Finding Myself in the Imperfect Present
- priscillawrites
- May 9, 2016
- 2 min read

I’ve always been a future-oriented type of person. But really, that’s just the nice way of saying I’ve always been a head-in-the-clouds type of person. To me, the future has always seemed like a perfect and beautiful place. Chalk it up to my idealism, that tendency in me to romanticize what might come, that causes me to be fascinated with possibility. The present, on the other hand, has always felt more like a transition. Sure, in moments it can feel beautiful and perfect. But most of the time it’s just what I’m stuck with, what I have to get through to reach that ideal, promised future.
Yet the more I think about it, the more I realize this approach is a recipe for wasting my life away. Don’t get me wrong, it’s great to have dreams for the future, great to be excited about possibility. But if that's my constant source of wonder and hope and excitement - well, then when will I ever truly be fulfilled?
The last year of my life has been the weirdest one yet. I graduated college with no full time job, and a very clear direction from God to wait, even though I didn’t really know what I was waiting for. There has been so much confusion at times, unanswered questions and open ended sentences. Sometimes I feel like I’m just sitting in a canoe with no oars, floating in the middle of a wide lake that I can’t even see the ends to.
And yet, God has never left, has He? He did not decide to send me out on this boat by myself and hope I’d figure it out on my own. There is purpose here, in the present. Even when my life is not where I thought it might be at twenty-three. Even when I wonder how exactly He’s going to get me to whatever it is He has for me.
So I am learning simply this: be present. Just because I’m not out on the mission field (yet), not married, not published, doesn’t mean this season is any less valuable. Actually, the fact that I’m “not there yet” on any of these things might even make this season more crucial, more valuable because it is the foundation, the building block, for all that is to come in my life.

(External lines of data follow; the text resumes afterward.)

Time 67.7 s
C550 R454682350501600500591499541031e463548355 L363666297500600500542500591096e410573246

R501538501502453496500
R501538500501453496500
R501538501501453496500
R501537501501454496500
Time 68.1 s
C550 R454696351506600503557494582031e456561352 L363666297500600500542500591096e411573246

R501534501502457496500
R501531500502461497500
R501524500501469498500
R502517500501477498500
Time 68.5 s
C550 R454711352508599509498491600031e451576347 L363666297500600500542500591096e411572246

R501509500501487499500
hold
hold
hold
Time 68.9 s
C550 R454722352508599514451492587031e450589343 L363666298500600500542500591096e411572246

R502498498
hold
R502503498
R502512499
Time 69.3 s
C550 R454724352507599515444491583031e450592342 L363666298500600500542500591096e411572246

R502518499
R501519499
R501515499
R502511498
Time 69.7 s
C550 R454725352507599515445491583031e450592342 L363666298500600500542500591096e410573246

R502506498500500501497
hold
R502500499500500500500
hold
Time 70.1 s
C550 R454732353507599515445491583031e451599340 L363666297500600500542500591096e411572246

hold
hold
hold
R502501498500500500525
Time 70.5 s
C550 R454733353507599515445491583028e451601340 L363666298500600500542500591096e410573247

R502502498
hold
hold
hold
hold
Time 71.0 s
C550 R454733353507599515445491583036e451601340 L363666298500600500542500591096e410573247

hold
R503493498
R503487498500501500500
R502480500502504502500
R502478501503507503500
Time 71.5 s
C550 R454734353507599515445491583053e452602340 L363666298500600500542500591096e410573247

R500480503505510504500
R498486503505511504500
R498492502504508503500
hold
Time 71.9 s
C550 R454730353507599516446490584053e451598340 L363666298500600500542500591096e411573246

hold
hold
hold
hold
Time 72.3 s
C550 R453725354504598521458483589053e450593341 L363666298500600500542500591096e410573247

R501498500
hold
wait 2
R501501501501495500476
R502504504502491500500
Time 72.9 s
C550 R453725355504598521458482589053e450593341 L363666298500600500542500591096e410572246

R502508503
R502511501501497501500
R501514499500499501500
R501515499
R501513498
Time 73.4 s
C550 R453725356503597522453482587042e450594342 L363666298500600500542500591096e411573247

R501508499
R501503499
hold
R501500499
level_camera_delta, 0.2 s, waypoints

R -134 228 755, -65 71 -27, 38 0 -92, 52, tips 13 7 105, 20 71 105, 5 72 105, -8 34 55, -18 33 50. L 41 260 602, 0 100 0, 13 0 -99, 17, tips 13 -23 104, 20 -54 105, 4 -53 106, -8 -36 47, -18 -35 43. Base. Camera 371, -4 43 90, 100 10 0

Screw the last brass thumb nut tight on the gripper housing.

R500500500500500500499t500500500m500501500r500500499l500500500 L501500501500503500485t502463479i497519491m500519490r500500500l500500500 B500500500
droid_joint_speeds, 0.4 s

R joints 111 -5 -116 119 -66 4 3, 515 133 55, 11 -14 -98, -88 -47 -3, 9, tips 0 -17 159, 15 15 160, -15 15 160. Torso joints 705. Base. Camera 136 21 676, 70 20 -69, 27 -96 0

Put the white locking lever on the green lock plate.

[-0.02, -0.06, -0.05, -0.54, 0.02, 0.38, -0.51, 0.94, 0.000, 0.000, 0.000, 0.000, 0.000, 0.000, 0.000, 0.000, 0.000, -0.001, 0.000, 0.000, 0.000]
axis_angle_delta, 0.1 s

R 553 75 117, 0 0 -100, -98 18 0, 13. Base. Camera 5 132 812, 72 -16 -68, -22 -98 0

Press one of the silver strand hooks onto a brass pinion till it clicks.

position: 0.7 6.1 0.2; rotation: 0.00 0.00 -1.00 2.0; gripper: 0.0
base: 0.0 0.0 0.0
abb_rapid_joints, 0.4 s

What a waste it would be to be so blinded by the lovely but elusive concept of the future that I miss the beauty and the meaning of the now. I don’t want to be a head-in-the-clouds type of person anymore. Not if it’s going to keep me from the still, small beauty of the imperfect, but purposeful present. After all, if God is here, in every small and seemingly insignificant facet of my life - then there’s no where else I’d rather be.